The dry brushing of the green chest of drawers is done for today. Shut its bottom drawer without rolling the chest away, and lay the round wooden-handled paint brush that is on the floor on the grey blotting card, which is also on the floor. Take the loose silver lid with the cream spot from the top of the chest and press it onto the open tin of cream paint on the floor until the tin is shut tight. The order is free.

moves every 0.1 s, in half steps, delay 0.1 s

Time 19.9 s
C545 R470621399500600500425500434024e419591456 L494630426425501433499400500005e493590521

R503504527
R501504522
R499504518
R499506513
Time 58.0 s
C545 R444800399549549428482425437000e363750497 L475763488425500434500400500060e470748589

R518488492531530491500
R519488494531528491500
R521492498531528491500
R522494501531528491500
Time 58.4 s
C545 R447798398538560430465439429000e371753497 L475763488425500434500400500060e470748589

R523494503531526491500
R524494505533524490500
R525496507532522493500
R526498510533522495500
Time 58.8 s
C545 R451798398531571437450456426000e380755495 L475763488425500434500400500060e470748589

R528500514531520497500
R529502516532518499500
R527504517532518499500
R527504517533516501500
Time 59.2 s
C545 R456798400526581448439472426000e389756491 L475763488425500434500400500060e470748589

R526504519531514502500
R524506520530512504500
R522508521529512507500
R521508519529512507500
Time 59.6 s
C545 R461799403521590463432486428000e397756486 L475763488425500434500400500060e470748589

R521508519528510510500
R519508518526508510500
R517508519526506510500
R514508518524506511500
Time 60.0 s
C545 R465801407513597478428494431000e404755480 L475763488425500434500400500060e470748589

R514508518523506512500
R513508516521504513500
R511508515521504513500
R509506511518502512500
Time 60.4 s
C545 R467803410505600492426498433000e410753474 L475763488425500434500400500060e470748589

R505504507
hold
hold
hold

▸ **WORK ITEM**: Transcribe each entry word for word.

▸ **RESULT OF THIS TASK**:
The dry brushing of the green chest of drawers is done for today. Shut its bottom drawer without rolling the chest away, and lay the round wooden-handled paint brush that is on the floor on the grey blotting card, which is also on the floor. Take the loose silver lid with the cream spot from the top of the chest and press it onto the open tin of cream paint on the floor until the tin is shut tight. The order is free.

moves every 0.1 s, in half steps, delay 0.1 s

Time 19.9 s
C545 R470621399500600500425500434024e419591456 L494630426425501433499400500005e493590521

R503504527
R501504522
R499504518
R499506513
Time 58.0 s
C545 R444800399549549428482425437000e363750497 L475763488425500434500400500060e470748589

R518488492531530491500
R519488494531528491500
R521492498531528491500
R522494501531528491500
Time 58.4 s
C545 R447798398538560430465439429000e371753497 L475763488425500434500400500060e470748589

R523494503531526491500
R524494505533524490500
R525496507532522493500
R526498510533522495500
Time 58.8 s
C545 R451798398531571437450456426000e380755495 L475763488425500434500400500060e470748589

R528500514531520497500
R529502516532518499500
R527504517532518499500
R527504517533516501500
Time 59.2 s
C545 R456798400526581448439472426000e389756491 L475763488425500434500400500060e470748589

R526504519531514502500
R524506520530512504500
R522508521529512507500
R521508519529512507500
Time 59.6 s
C545 R461799403521590463432486428000e397756486 L475763488425500434500400500060e470748589

R521508519528510510500
R519508518526508510500
R517508519526506510500
R514508518524506511500
Time 60.0 s
C545 R465801407513597478428494431000e404755480 L475763488425500434500400500060e470748589

R514508518523506512500
R513508516521504513500
R511508515521504513500
R509506511518502512500
Time 60.4 s
C545 R467803410505600492426498433000e410753474 L475763488425500434500400500060e470748589

R505504507
hold
hold
hold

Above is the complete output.